Persona 3: M for W

6.8K 918 29
                                    

Jisoo's side

"Mingyu lepaskan, orang-orang bisa melihat kita." Ujarku canggung.

"Sayang kau datang, aku pikir kau sibuk dengan desain proyek unit-unit apartemenmu itu. Dan lagi, bukankah kau marah semalam, lalu bilang tak ingin saling bertemu. Rupanya kau rindu aku ya?" Bisiknya seduktif dan rambut halus di tengkukku sedikit meremang karena deru nafas hangat Mingyu yang berbisik dekat telingaku.

Mingyu sama sekali tak peduli dengan kecanggungan ini, dia bahkan mengeratkan pelukannya tanpa mau tahu apa yang terjadi di sekitar. Bisa aku lihat Soonyoung yang tersenyum canggung sesekali menggaruk kepalanya mungkin akan bingung bagaimana menjelaskan hubungan persahabatan ini dengan Jihoon kekasihnya, sedangkan Jihoon dengan wajah blank dan mulut yang sedikit menganga terlihat lucu sekali, serta jangan lupakan ekspresi dokter Jeon yang tenang, dingin, dan sedikit kecewa, entahlah tapi kurasa benar ada raut kekecewaan di wajah tenangnya. Aku menyayangi Mingyu, lebih dari aku menyayangi diriku sendiri, tapi rasanya aku menginginkan dokter Jeon. Bukan untukku, tapi untuk Mingyu.
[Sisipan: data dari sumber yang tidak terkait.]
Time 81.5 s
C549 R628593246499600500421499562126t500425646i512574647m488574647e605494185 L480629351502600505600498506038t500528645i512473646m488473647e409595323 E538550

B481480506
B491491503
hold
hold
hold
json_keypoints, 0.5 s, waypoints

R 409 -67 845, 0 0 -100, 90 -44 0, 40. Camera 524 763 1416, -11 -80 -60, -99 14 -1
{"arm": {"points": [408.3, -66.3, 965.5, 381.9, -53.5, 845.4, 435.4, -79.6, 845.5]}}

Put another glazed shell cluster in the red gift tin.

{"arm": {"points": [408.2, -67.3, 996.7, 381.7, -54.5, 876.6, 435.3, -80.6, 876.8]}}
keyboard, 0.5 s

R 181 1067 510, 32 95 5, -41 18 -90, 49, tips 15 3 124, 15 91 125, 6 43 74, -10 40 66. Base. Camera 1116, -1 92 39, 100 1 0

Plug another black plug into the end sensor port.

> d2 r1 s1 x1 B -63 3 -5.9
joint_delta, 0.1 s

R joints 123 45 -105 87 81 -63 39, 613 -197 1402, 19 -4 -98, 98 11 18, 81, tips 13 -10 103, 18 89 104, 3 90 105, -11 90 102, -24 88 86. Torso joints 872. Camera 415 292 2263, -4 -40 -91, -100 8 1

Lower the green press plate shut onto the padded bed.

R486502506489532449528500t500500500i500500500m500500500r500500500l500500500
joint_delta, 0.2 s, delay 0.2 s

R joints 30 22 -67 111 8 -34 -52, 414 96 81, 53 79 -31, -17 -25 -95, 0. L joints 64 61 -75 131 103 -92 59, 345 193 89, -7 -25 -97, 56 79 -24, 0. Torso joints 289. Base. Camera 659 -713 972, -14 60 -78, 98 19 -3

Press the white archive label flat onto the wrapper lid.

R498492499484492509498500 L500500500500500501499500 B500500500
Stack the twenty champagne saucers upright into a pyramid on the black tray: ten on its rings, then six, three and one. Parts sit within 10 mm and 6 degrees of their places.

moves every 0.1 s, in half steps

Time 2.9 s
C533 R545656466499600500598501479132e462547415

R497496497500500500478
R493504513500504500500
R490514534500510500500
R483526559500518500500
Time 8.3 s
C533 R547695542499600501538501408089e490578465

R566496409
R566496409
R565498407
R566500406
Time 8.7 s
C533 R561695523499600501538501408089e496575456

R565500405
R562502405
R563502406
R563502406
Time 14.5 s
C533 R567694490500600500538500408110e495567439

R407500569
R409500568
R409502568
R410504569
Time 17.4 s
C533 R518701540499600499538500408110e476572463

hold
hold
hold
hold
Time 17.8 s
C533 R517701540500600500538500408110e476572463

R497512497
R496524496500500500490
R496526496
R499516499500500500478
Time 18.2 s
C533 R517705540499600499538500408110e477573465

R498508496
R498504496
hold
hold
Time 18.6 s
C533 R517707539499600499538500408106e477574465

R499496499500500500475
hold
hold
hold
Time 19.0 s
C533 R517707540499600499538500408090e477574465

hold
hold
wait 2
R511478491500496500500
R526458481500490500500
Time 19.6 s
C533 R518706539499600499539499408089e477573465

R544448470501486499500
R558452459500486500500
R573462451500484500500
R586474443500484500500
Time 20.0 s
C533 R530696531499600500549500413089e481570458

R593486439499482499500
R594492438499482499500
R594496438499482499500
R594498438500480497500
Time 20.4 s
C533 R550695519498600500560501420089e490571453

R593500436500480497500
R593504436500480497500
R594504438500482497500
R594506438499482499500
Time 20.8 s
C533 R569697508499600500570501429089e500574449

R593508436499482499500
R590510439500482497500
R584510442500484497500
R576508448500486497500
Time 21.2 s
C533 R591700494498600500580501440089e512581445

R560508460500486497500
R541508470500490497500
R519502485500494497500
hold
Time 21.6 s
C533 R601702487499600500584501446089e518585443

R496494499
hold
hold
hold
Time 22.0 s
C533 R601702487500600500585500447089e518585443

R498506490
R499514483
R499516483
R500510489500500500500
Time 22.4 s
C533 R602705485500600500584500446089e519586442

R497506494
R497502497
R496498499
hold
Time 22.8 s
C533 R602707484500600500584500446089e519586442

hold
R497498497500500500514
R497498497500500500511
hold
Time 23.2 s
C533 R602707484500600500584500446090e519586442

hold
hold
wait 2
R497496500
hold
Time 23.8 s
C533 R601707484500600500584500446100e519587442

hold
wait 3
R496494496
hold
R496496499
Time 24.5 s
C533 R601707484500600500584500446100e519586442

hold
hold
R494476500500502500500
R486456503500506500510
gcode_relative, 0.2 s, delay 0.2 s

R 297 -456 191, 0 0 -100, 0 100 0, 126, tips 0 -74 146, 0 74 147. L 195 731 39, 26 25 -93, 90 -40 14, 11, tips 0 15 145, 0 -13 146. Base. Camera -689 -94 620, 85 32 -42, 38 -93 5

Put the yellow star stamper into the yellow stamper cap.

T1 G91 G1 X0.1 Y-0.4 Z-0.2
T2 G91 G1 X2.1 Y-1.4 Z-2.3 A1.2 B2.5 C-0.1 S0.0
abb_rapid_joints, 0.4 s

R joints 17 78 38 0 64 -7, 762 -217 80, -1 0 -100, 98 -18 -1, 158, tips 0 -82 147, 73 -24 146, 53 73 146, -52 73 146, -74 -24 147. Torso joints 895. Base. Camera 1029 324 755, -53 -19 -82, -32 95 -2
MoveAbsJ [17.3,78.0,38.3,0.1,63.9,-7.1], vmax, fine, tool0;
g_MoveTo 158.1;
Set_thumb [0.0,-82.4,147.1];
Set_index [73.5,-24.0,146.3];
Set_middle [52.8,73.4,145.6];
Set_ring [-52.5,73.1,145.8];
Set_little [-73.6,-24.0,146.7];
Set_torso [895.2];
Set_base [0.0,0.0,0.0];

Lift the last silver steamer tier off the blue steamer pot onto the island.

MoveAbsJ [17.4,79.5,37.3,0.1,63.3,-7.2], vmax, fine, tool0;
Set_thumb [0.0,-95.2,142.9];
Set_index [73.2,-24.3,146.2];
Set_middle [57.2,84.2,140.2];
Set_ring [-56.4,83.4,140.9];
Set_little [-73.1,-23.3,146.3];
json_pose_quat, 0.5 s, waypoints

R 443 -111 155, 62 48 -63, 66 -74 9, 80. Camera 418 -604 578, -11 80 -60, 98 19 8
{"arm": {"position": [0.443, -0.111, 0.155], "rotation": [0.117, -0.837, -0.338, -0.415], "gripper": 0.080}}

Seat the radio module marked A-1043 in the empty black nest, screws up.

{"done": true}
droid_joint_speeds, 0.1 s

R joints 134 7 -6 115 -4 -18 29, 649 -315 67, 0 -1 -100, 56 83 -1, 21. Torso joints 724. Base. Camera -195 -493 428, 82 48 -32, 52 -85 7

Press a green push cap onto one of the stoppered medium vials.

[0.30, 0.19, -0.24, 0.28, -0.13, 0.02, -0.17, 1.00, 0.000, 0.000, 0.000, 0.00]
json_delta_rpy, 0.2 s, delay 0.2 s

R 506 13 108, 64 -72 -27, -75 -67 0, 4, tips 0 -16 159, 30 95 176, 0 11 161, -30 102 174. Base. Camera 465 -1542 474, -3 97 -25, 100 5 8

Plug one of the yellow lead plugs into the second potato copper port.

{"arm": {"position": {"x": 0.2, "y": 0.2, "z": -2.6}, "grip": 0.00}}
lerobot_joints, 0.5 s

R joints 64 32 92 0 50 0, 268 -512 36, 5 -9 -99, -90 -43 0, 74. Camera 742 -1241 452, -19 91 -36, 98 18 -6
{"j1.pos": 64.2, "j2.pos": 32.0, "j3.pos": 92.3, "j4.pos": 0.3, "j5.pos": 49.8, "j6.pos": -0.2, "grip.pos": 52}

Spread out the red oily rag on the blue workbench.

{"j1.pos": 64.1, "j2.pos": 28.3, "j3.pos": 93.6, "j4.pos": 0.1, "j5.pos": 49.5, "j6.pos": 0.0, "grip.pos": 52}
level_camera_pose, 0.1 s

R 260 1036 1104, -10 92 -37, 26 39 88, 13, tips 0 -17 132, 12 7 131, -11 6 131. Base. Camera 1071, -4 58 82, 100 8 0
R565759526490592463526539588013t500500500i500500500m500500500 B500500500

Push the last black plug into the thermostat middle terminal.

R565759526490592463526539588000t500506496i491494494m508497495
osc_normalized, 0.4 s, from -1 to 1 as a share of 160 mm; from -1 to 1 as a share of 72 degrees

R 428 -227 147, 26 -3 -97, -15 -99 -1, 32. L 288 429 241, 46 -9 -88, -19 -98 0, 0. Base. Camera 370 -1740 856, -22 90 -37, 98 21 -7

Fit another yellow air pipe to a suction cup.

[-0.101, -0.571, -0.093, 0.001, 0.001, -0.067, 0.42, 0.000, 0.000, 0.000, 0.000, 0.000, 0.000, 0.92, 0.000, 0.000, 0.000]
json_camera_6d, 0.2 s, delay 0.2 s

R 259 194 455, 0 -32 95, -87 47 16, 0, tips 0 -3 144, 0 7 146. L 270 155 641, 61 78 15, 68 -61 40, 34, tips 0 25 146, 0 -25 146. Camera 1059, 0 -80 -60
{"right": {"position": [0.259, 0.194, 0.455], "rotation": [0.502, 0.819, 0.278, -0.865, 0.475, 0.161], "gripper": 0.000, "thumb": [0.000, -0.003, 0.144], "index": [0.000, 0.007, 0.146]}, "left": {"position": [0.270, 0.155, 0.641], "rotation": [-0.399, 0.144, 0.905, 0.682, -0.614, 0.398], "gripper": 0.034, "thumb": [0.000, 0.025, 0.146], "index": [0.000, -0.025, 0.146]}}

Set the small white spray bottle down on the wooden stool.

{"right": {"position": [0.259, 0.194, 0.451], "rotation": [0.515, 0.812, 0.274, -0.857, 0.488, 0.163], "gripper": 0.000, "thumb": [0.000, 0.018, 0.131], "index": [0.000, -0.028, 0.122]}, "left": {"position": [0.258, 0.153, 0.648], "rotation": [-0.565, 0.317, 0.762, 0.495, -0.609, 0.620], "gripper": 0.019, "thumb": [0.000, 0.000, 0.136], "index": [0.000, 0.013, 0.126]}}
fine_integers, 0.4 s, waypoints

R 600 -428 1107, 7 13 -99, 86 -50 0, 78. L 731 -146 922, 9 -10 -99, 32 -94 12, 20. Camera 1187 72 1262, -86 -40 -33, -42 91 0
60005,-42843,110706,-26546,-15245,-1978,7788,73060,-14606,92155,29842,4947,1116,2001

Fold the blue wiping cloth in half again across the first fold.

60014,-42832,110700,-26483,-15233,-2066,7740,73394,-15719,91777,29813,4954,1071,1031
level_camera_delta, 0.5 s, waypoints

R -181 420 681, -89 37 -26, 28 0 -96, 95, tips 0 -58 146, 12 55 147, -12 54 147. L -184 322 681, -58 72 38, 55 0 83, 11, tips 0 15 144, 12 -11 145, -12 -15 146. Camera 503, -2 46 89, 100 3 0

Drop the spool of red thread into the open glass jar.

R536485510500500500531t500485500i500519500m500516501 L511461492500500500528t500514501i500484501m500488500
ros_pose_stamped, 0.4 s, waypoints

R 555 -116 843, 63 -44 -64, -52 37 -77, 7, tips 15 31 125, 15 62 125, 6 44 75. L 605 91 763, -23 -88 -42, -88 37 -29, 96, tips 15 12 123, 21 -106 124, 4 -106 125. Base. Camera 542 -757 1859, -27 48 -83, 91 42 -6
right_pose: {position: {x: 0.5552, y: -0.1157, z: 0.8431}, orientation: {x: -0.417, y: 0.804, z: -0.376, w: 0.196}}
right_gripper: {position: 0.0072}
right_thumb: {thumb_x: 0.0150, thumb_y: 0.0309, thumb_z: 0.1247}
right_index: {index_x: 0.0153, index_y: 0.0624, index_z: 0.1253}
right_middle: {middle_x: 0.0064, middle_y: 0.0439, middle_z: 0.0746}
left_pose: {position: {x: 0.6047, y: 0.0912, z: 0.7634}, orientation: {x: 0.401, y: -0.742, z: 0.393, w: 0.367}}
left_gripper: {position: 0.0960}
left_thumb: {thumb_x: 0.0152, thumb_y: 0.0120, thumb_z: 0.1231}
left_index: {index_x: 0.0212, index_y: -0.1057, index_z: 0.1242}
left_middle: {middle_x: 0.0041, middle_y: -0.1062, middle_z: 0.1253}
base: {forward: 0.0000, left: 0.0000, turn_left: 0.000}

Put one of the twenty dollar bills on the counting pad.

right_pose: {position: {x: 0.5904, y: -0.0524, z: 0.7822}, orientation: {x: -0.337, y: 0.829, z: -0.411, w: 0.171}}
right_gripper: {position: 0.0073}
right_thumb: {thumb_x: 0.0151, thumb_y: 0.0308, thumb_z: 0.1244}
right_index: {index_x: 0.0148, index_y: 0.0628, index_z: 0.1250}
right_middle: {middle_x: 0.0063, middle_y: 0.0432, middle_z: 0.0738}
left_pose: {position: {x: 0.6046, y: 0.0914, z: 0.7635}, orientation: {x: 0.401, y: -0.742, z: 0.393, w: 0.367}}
"Aku rasa aku harus pamit. Sekali lagi selamat dokter Kim atas pengangkatanmu sebagai kepala departemen bedah yang baru dan terima kasih telah mempercayakan posisi wakil kepala departemen bedah untukku. Soonyoung, Jihoonie, Jisoo-ssi aku duluan." Wonwoo memutuskan pergi lebih dulu dari kami, kuakui wajah tenangnya sungguh mempesona membuatku ingin cepat-cepat mengganti posisiku dengannya.

"Bagaimana mungkin kau memiliki sahabat yang begitu mempesona Ji, sikap tenangnya, wajahnya yang terlihat cerdas, nada bicaranya yang lugas, dan oh lihatlah dia bisa biasa saja melihat interaksi Jisoo-hyung dan Mingyu." Soonyoung berbicara panjang lebar dan Jihoon hanya mencubitnya gemas.

"Apa dia belum memiliki kekasih, Ji?" Aku bertanya penasaran.

"Dia orang yang konservatif, kolot, dan membosankan. Bahkan dia sering sekali bertanya apakah aku sudah pernah 'melakukannya' dengan Soonyoung, lalu setelah bertanya dia akan berceramah panjang lebar. Dan, oh setahuku dia homophobic, yang semakin membuatku bingung adalah mengapa dia bisa biasa saja melihat interaksi kalian dan sama sekali tidak memasang wajah terkejut." Jihoon berbicara sangat banyak, sikapnya yang supel membuat kami seperti kumpulan teman lama yang bertemu kembali.

"Mungkin karena dia menghormatiku sebagai atasannya." Kali ini Mingyu angkat bicara, masih dengan kepercayaan dirinya yang setinggi langit.

"Ya, ya, ya terserahmu saja dokter Kim. Tapi itu sama sekali bukan sifat Wonie, bahkan direktur rumah sakit saja pernah dibentaknya ketika melakukan kesalahan, apalagi kau yang hanya dokter kepala departemen, aku rasa dia hanya sedang terlalu malas berdebat." Satu lagi sifat Wonwoo yang kutahu dari Jihoon, yang membuatku semakin ingin menyatukannya dengan Mingyu.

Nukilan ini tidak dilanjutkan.